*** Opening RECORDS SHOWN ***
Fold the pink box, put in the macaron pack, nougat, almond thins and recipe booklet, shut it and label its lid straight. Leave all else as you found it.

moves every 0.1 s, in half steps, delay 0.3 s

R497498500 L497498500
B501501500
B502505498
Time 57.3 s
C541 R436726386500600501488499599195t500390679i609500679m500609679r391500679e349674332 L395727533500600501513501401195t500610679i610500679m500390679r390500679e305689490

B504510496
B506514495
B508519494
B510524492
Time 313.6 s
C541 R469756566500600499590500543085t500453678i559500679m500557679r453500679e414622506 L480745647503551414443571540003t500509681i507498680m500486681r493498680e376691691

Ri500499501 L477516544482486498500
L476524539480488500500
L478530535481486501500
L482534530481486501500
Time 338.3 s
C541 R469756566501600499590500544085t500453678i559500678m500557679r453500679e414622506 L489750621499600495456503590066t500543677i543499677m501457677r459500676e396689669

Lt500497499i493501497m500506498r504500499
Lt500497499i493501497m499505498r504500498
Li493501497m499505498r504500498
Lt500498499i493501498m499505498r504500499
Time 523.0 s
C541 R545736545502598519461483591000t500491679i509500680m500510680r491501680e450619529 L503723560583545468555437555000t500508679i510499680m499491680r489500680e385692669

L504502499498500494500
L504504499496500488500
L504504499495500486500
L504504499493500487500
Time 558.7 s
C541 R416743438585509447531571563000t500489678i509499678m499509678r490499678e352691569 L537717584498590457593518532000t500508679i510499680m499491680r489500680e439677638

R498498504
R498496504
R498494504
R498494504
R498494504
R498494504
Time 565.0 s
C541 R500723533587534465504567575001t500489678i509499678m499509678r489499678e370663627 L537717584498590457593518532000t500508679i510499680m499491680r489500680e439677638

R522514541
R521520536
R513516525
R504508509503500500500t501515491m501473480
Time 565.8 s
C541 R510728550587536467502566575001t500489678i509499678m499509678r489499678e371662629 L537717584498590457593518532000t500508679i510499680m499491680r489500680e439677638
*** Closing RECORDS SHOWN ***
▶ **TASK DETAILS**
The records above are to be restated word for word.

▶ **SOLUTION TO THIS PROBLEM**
Fold the pink box, put in the macaron pack, nougat, almond thins and recipe booklet, shut it and label its lid straight. Leave all else as you found it.

moves every 0.1 s, in half steps, delay 0.3 s

R497498500 L497498500
B501501500
B502505498
Time 57.3 s
C541 R436726386500600501488499599195t500390679i609500679m500609679r391500679e349674332 L395727533500600501513501401195t500610679i610500679m500390679r390500679e305689490

B504510496
B506514495
B508519494
B510524492
Time 313.6 s
C541 R469756566500600499590500543085t500453678i559500679m500557679r453500679e414622506 L480745647503551414443571540003t500509681i507498680m500486681r493498680e376691691

Ri500499501 L477516544482486498500
L476524539480488500500
L478530535481486501500
L482534530481486501500
Time 338.3 s
C541 R469756566501600499590500544085t500453678i559500678m500557679r453500679e414622506 L489750621499600495456503590066t500543677i543499677m501457677r459500676e396689669

Lt500497499i493501497m500506498r504500499
Lt500497499i493501497m499505498r504500498
Li493501497m499505498r504500498
Lt500498499i493501498m499505498r504500499
Time 523.0 s
C541 R545736545502598519461483591000t500491679i509500680m500510680r491501680e450619529 L503723560583545468555437555000t500508679i510499680m499491680r489500680e385692669

L504502499498500494500
L504504499496500488500
L504504499495500486500
L504504499493500487500
Time 558.7 s
C541 R416743438585509447531571563000t500489678i509499678m499509678r490499678e352691569 L537717584498590457593518532000t500508679i510499680m499491680r489500680e439677638

R498498504
R498496504
R498494504
R498494504
R498494504
R498494504
Time 565.0 s
C541 R500723533587534465504567575001t500489678i509499678m499509678r489499678e370663627 L537717584498590457593518532000t500508679i510499680m499491680r489500680e439677638

R522514541
R521520536
R513516525
R504508509503500500500t501515491m501473480
Time 565.8 s
C541 R510728550587536467502566575001t500489678i509499678m499509678r489499678e371662629 L537717584498590457593518532000t500508679i510499680m499491680r489500680e439677638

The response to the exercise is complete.